Contemporary craft
In the last few decades Wales has become an important centre for the production of contemporary craft. Potters and ceramic artists in particular have found Wales - both rural and urban - an inspiring and supportive environment to work in. It is a central part of the Museum's mission to collect and display the art of the past and present associated with Wales. In our craft collection we therefore aim to represent the diversity of contemporary craftwork produced in Wales and by Welsh-born craftspeople. We also strive to provide a broader context for this work by acquiring the work of leading craftspeople from outside Wales.
Traditional Welsh crafts, ranging from quilting and blacksmithing to coracle-making, are housed at St Fagans National Museum of History.
As a predominantly rural country, Wales has often been seen as a place of retreat, ideal for those wishing to adopt an isolated 'alternative' lifestyle. This is a stereotype, but one which matches well the ideals of the leading pioneer studio potter Bernard Leach. As a result, a number of potters in Wales have established potteries in rural settings and to varying degrees have sought to follow the Leach tradition. The best example of this is Phil Rogers, who works in Rhayader in Powys. Rogers was converted to potting by Leach's A Potter's Book and is largely self-taught. Like Leach, he is influenced by the ceramics of China, Korea and Japan and uses local materials, such as glazes made from wood ash from nearby trees.

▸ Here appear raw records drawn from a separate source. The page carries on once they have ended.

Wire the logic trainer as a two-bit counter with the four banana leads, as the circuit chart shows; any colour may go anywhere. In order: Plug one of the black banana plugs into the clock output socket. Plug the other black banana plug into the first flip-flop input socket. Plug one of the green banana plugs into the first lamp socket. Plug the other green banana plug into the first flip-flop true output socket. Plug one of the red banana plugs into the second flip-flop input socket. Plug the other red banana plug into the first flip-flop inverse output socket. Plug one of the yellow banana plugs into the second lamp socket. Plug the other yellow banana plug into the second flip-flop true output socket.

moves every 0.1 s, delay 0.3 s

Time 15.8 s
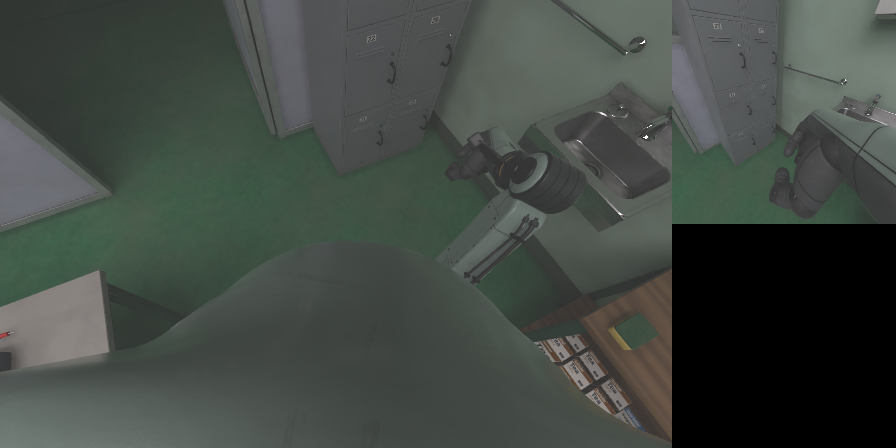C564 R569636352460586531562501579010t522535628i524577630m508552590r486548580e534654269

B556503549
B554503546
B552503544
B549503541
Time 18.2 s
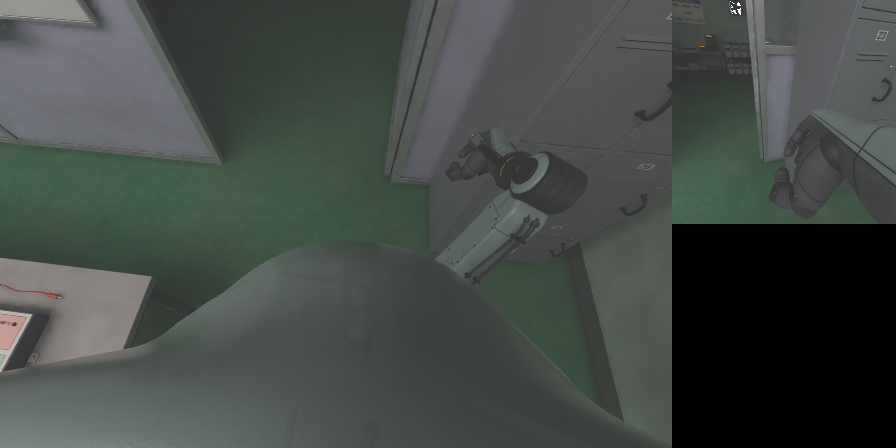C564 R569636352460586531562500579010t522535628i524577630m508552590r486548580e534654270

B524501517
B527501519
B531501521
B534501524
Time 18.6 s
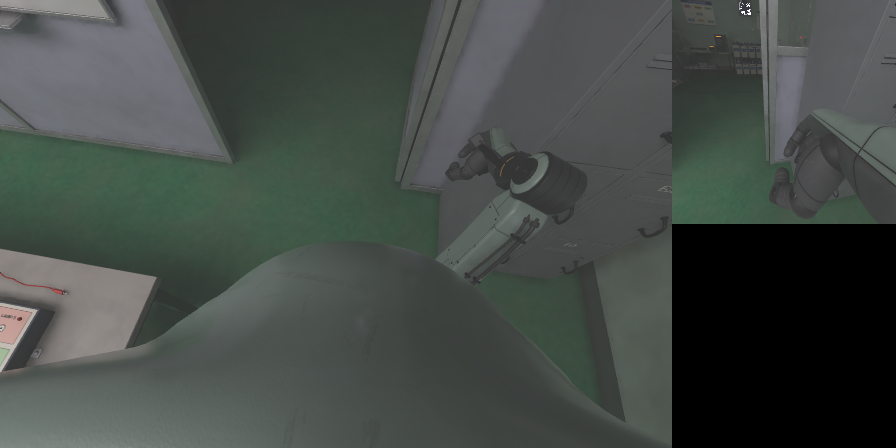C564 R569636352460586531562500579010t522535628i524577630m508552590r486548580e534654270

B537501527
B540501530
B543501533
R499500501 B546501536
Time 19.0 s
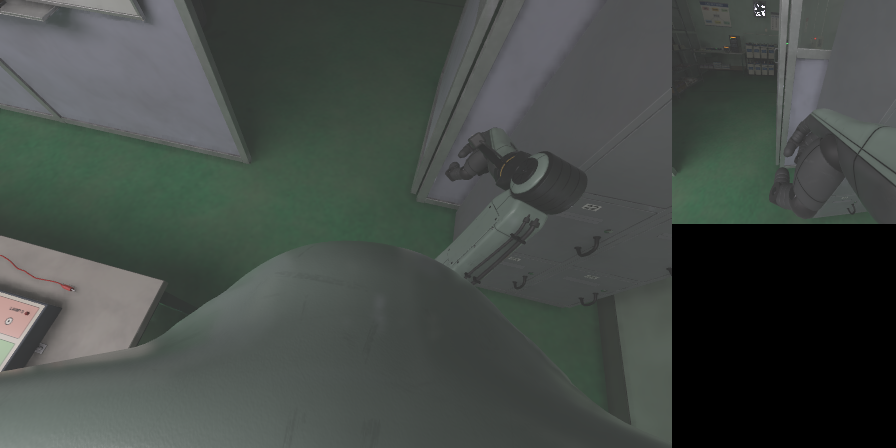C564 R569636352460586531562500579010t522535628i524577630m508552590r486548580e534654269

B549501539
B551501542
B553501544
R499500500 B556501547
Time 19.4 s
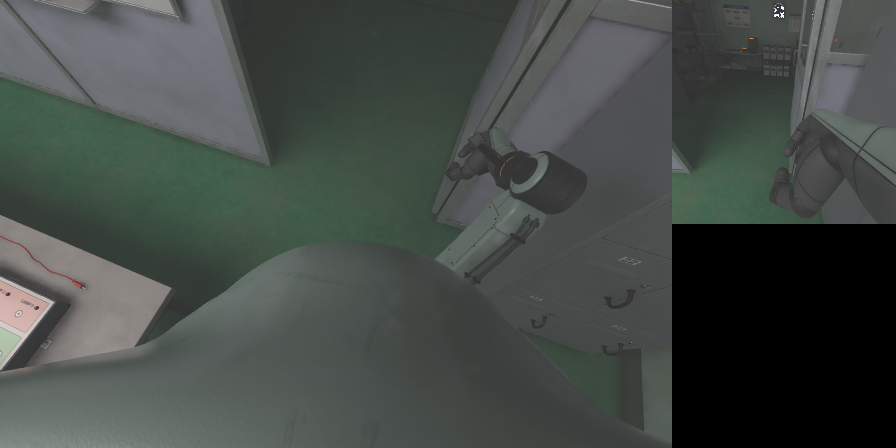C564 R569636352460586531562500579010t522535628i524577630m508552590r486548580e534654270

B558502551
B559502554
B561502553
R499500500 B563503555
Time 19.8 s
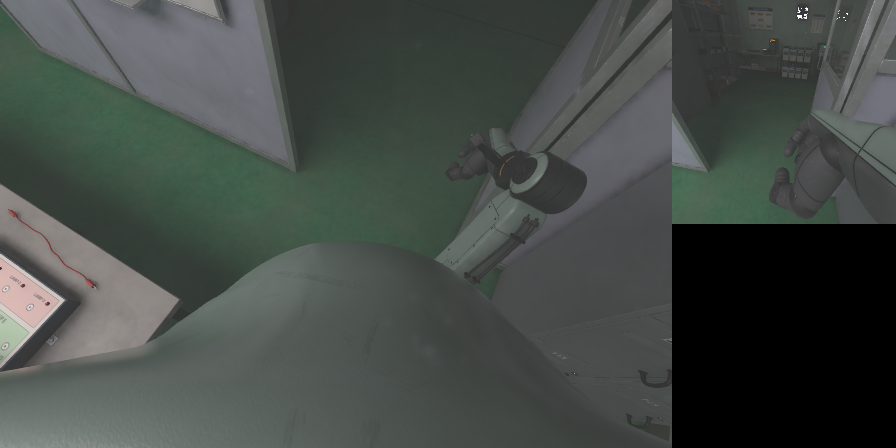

It is especially appropriate for us to acquire pottery in the Leach tradition, as Leach's uncle Will Hoyle was the first Director of the National Museum of Wales. It was through this connection that in 1924 the Museum collected its first piece of contemporary craftwork - a slipware vase made by Leach in about 1923. Our collection now includes the work of other Welsh-based potters influenced by the ideas of Bernard Leach. These include Margaret and David Frith and Trefor Owen.
Other ceramic artists are inspired more directly by the Welsh landscape. Beverley Bell-Hughes of Llandudno Junction, for example, is interested in natural processes of change; echoes of tidal patterns and the effects of erosion can be seen in her work. David Binns, who lives in Denbigh, works in a dramatically minimalist style influenced not only by architectural and mechanical forms and Japanese aesthetics but also by the texture and appearance of natural rock.
Although their work is less obviously influenced by their surroundings, a number of Britain's leading potters have chosen to work in rural Wales. These include Walter Keeler, who has worked near Monmouth since 1976, and John Ward, who lives in Dyfed.
The Museum's collection also reflects the fact that many craftspeople in Wales live and work in an urban context, particularly Cardiff. Geoffrey Swindell, whose many interests range from the beach to science fiction, produces small elaborately finished porcelain vases. Michael Flynn is based in Cardiff but works overseas much of the time; he makes complex raku and porcelain figures that are full of energy and sinister humour, drawing on many sources of inspiration — theatre and dance, mythology and religion, historic ceramics and sculpture are just some of these. Morgen Hall was born in California but now lives in Cardiff, where the Museum's own collections and the work of William Burges have contributed to the development of her distinctive tin-glazed earthenware.
Wales has not only attracted craftspeople but exported them as well. Elizabeth Fritsch, for example, was born in Wales in 1940 and is now a potter with an international reputation. Clive Bowen, born in Cardiff in 1945, now works in Devon and has inherited the position of Michael Cardew as the leading exponent of slipware in the old English tradition. Less well known is Gwilym Thomas, born in Swansea in 1914 and in the 1930s a student of William Staite Murray, one of the leading pioneer studio potters. Thomas spent most of his life teaching and sold remarkably few of his imposing pots; however, following his death in 1995, the Museum was able to acquire a representative selection of his work from his family.
The collection of British craft work is by no means comprehensive but represents some of the major trends in British 20th-century craft. The 'Leach tradition' is represented by the work of Hamada Shoji, Katherine Pleydell-Bouverie, Norah Braden and Richard Batterham. Alternative traditions, less inspired by the ceramics of East Asia, are reflected in the groups of work by Hans Coper and Lucie Rie and in pieces by potters like James Tower who were influenced by the ceramic work of Picasso. Other prominent potters represented include Alan Caiger-Smith, Mick Casson and Magdalene Odundo.
At present our craft collection consists almost entirely of ceramics, but we hope to broaden the scope of our collecting. In the 1960s and 1970s a collection of craft jewellery was started, featuring the work of Helga Zahn, Wendy Ramshaw and Susanna Heron. In 1998 we commissioned two pieces of work,a vase and a beaker, from the Hereford silversmith Wally Gilbert.